To examine the first possibility, namely, the effect of the Alloxan treatment on topo I GlycNacylation, the nuclear protein extracts from the aforementioned treatments were subjected to immunoprecipitation with anti-O-GlcNAc antibody, followed by Western blot analysis with anti-topo I antibody. The results depicted in Figure 3C (upper panel) revealed that the treatment of cells with Alloxan reduced the O-GlcNAcylation of topo I protein. Densitometric analysis of the results obtained from multiple experiments revealed a 50–60% reduction in the level of O-GlcNAcylation of topo I protein when the cells were treated with Alloxan for 0.5–6 h (Figure 3B).

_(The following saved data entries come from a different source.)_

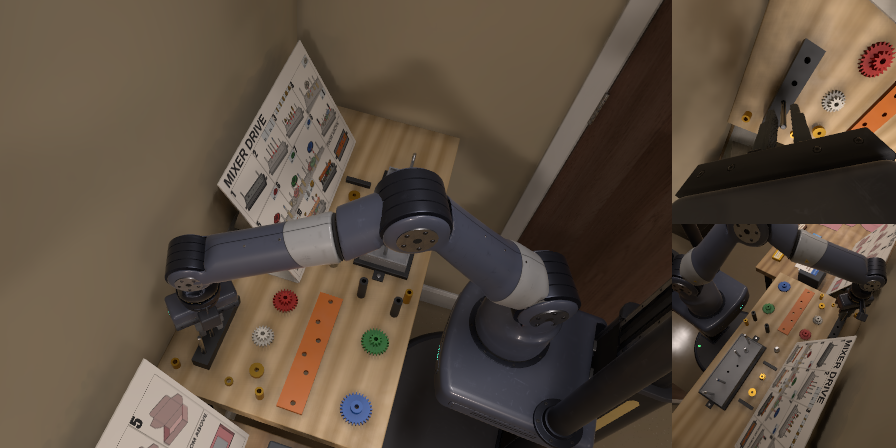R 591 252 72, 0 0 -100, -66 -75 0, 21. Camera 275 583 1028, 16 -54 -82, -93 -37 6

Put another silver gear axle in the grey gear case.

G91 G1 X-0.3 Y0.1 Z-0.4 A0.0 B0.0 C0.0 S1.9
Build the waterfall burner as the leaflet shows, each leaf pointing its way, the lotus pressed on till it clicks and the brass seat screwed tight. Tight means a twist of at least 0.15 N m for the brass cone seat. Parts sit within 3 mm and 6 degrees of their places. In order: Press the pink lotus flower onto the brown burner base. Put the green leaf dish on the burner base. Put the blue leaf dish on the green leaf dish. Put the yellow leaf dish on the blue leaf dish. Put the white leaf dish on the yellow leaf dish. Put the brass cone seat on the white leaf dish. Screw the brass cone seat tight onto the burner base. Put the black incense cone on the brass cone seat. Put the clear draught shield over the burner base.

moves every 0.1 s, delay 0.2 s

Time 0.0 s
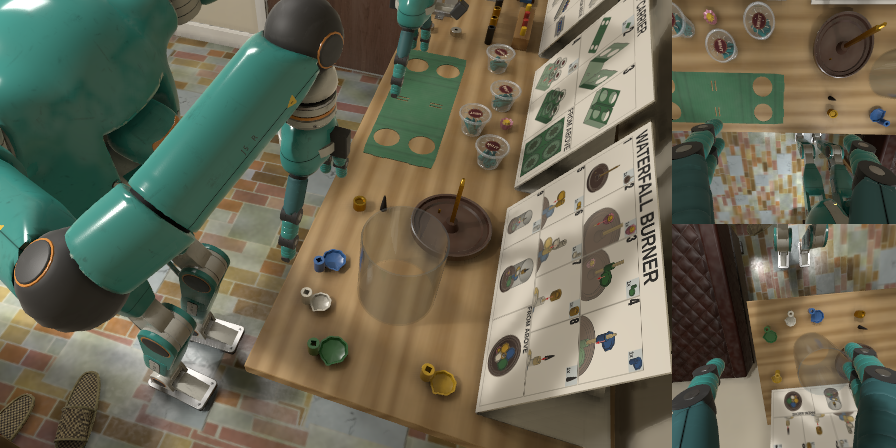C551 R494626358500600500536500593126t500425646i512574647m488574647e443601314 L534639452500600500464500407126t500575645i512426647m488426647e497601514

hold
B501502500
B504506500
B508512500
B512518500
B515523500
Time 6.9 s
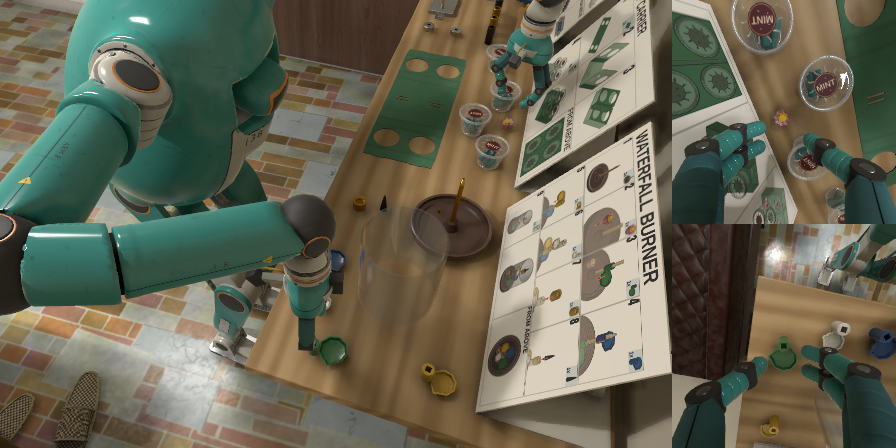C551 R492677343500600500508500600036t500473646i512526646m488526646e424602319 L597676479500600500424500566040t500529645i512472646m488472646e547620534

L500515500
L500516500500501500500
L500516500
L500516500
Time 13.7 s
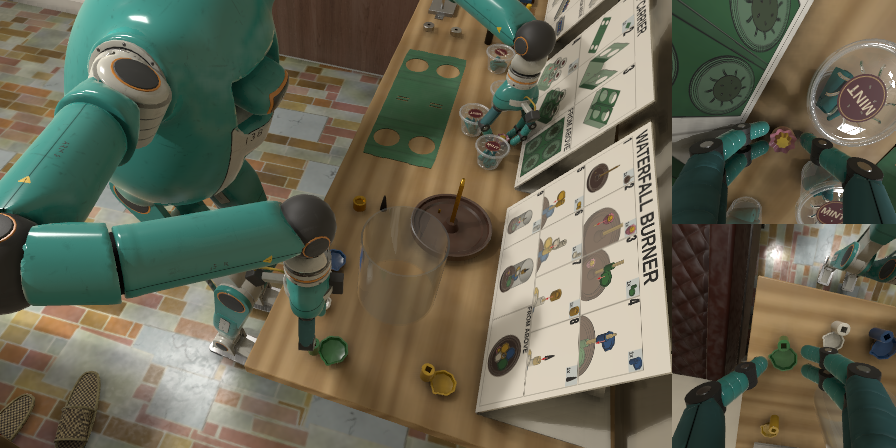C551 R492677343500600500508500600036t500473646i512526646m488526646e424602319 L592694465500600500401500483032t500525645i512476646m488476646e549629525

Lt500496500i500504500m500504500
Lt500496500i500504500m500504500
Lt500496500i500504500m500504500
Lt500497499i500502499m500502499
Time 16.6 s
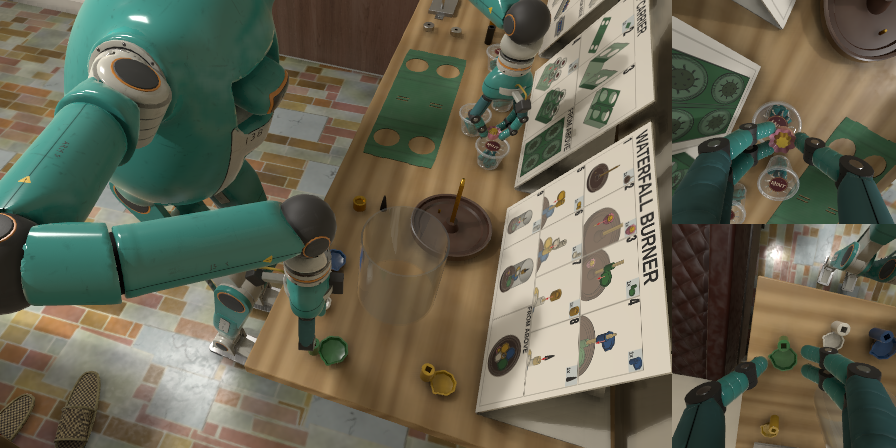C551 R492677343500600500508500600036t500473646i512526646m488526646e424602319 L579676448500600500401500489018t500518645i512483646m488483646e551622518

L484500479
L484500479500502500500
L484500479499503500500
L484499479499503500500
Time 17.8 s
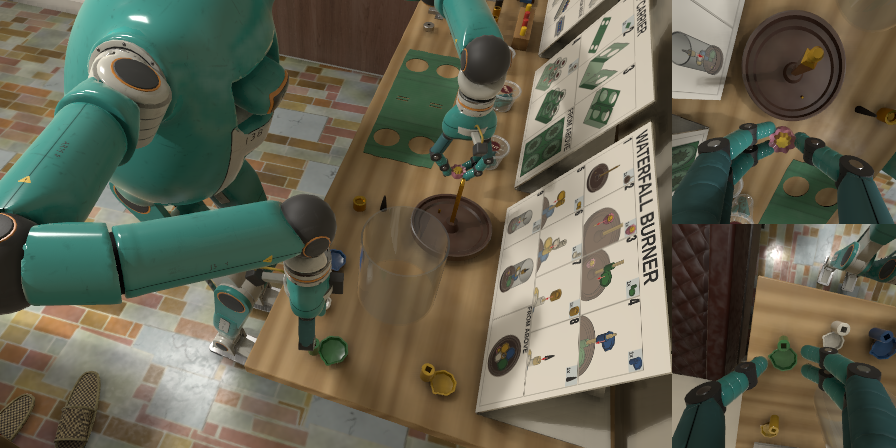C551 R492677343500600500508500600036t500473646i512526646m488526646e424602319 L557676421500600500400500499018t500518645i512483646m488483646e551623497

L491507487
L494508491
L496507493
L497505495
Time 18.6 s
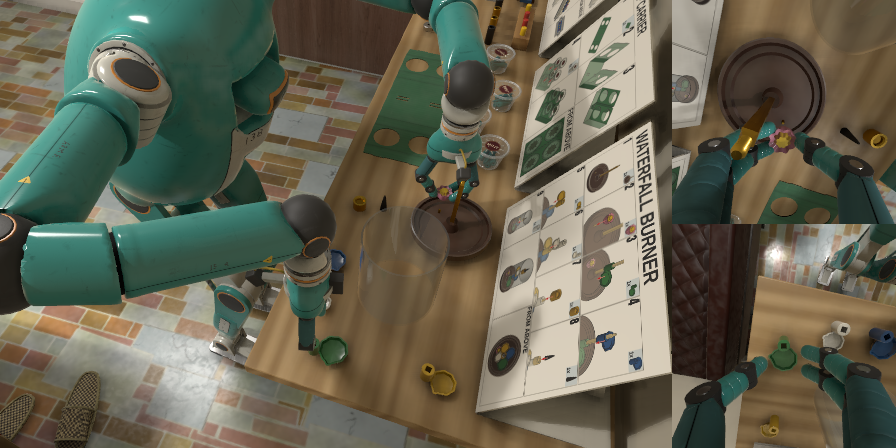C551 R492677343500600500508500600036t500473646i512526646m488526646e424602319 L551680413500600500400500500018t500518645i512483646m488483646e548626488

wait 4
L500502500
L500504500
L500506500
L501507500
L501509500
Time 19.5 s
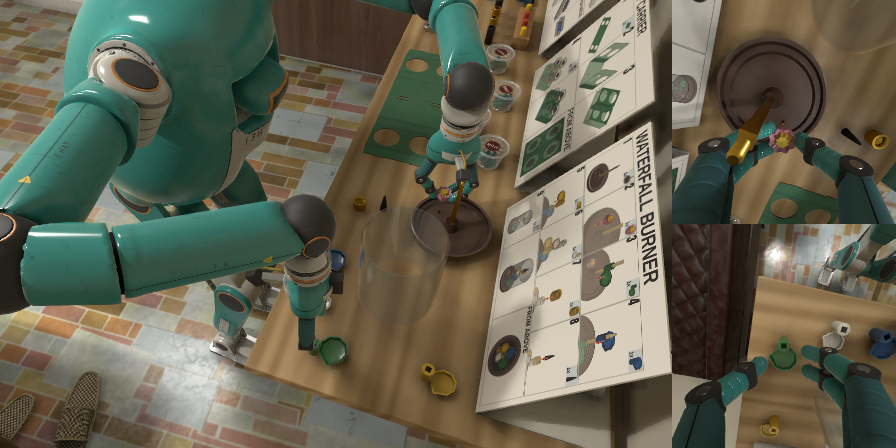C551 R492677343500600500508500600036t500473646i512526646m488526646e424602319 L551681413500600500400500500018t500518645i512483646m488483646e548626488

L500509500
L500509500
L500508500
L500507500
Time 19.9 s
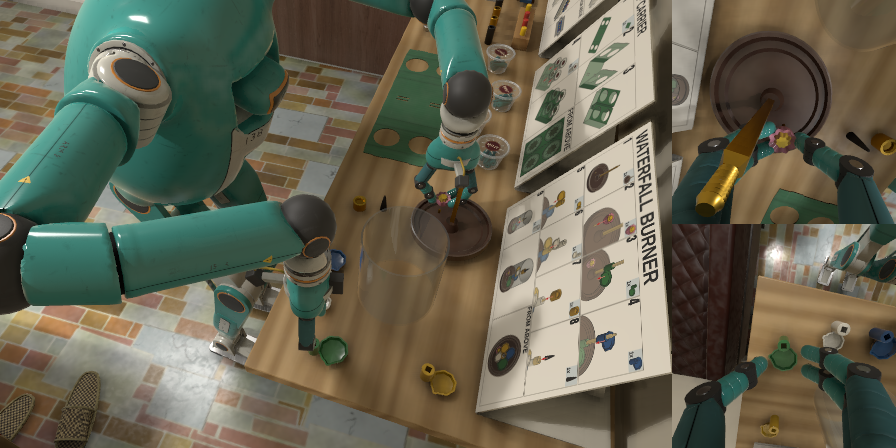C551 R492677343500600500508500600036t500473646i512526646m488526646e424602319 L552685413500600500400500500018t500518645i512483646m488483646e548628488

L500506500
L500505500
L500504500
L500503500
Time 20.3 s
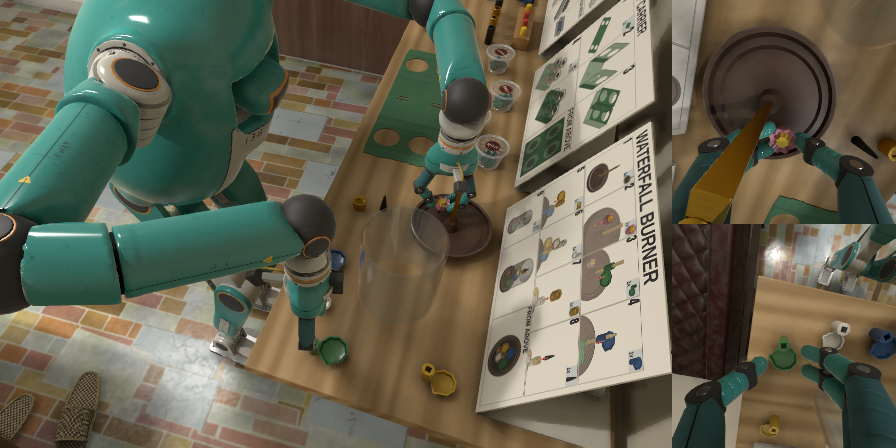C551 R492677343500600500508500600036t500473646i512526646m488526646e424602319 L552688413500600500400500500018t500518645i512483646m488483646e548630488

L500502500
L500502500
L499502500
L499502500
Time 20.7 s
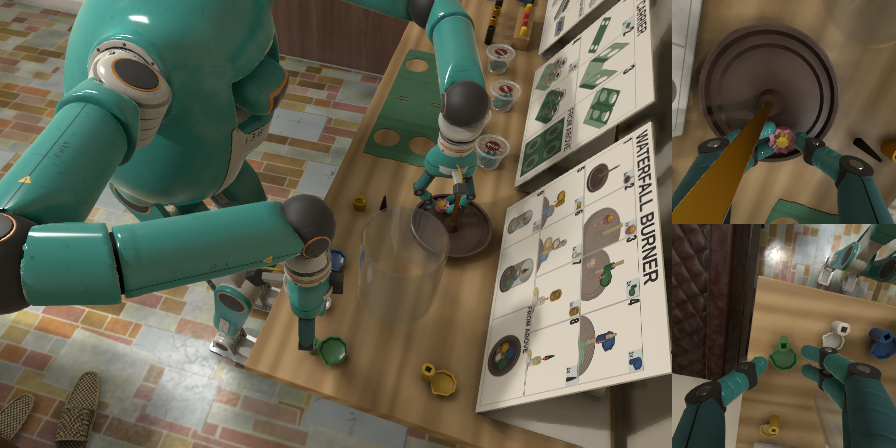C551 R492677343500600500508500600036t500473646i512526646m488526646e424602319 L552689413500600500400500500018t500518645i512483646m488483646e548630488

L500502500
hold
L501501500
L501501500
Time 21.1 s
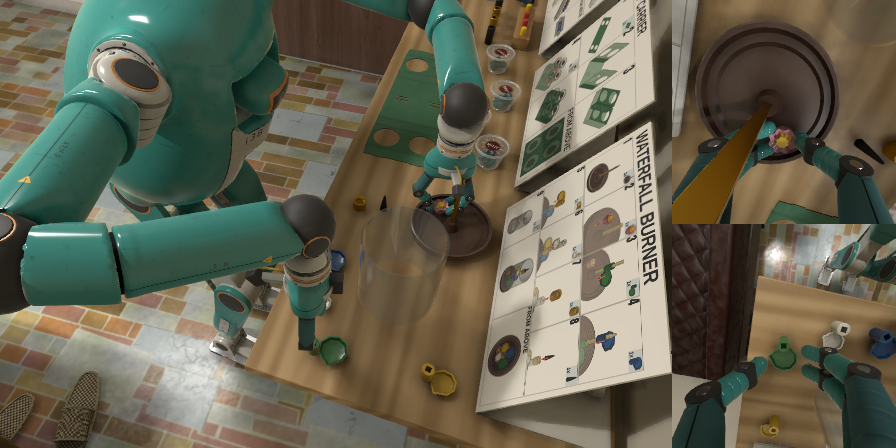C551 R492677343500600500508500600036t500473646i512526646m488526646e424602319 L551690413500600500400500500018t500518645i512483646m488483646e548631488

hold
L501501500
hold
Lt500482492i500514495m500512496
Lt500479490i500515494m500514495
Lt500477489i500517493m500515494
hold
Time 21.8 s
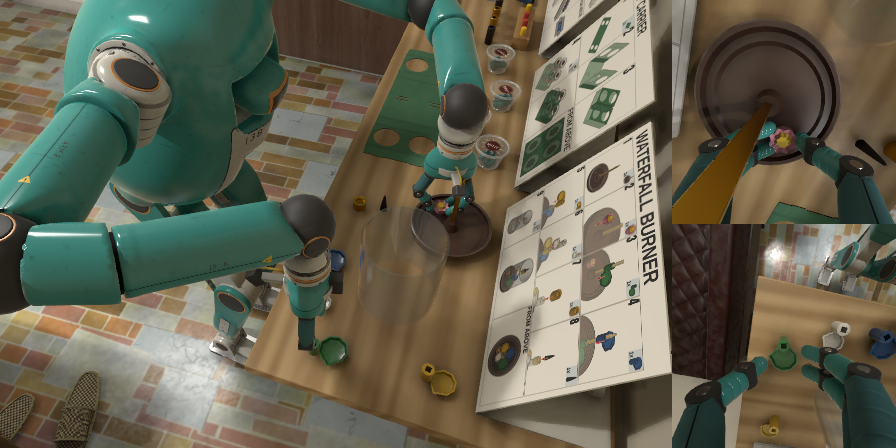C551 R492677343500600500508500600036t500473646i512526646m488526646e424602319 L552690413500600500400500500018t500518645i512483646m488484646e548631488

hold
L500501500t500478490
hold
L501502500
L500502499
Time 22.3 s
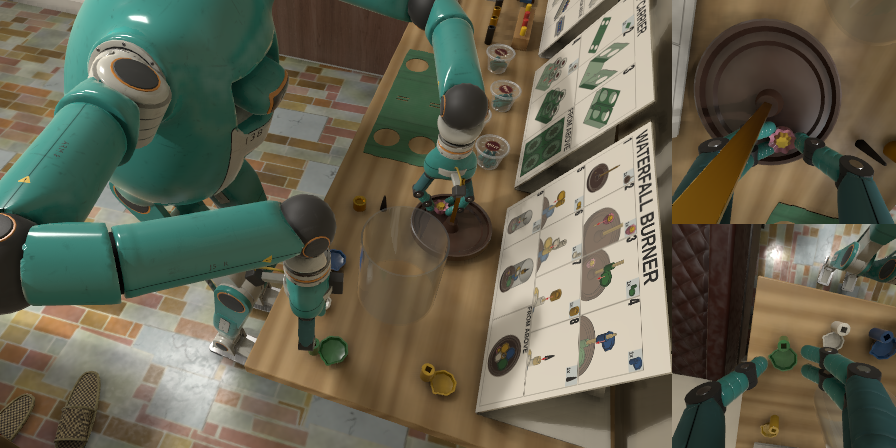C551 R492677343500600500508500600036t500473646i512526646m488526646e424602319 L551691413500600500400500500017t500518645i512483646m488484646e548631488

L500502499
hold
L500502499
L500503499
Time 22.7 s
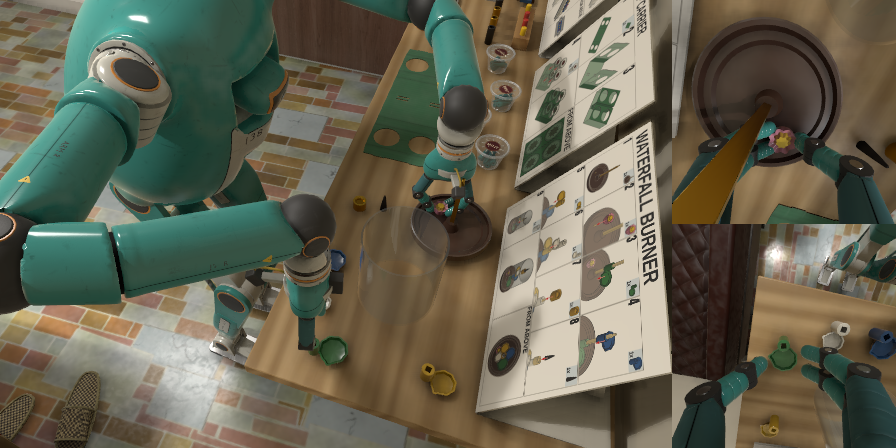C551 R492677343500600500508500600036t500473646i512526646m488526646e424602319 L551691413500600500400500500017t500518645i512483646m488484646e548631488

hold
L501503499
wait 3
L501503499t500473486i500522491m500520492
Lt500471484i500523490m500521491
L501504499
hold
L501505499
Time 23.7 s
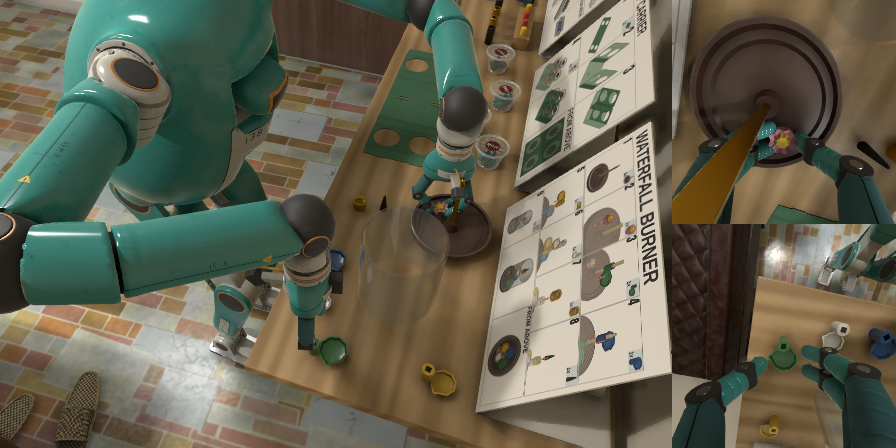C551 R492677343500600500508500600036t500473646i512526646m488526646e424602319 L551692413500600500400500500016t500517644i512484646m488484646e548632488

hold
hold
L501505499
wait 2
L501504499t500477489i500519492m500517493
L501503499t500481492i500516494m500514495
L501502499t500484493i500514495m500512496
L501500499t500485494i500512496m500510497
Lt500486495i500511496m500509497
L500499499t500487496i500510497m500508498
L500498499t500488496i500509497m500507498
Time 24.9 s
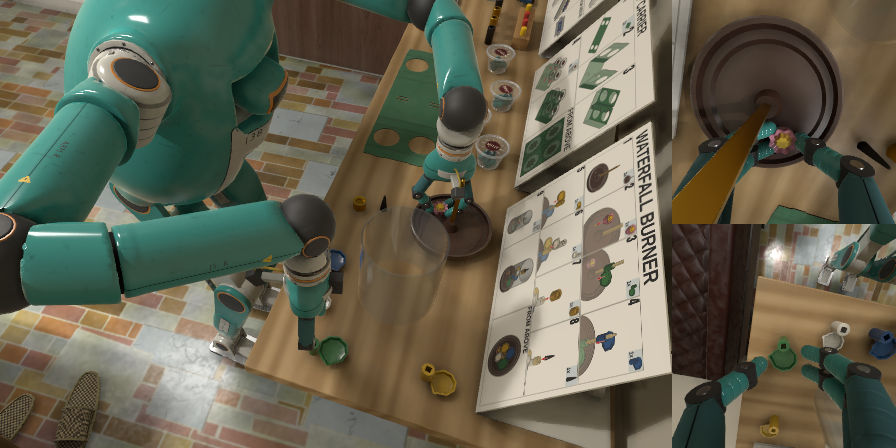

No effect on the levels of topo I protein or ß-actin protein (serves as a control) were observed in Alloxan treated cells, at the various examined intervals (Figure 3C, lower panel). The growth rate of the treated cells at the examined intervals was not affected (data not shown). These results indicate that the decrease in topo I activity following Alloxan treatment correlates with the reduction in topo I O-GlcNAcylation (Figure 3B).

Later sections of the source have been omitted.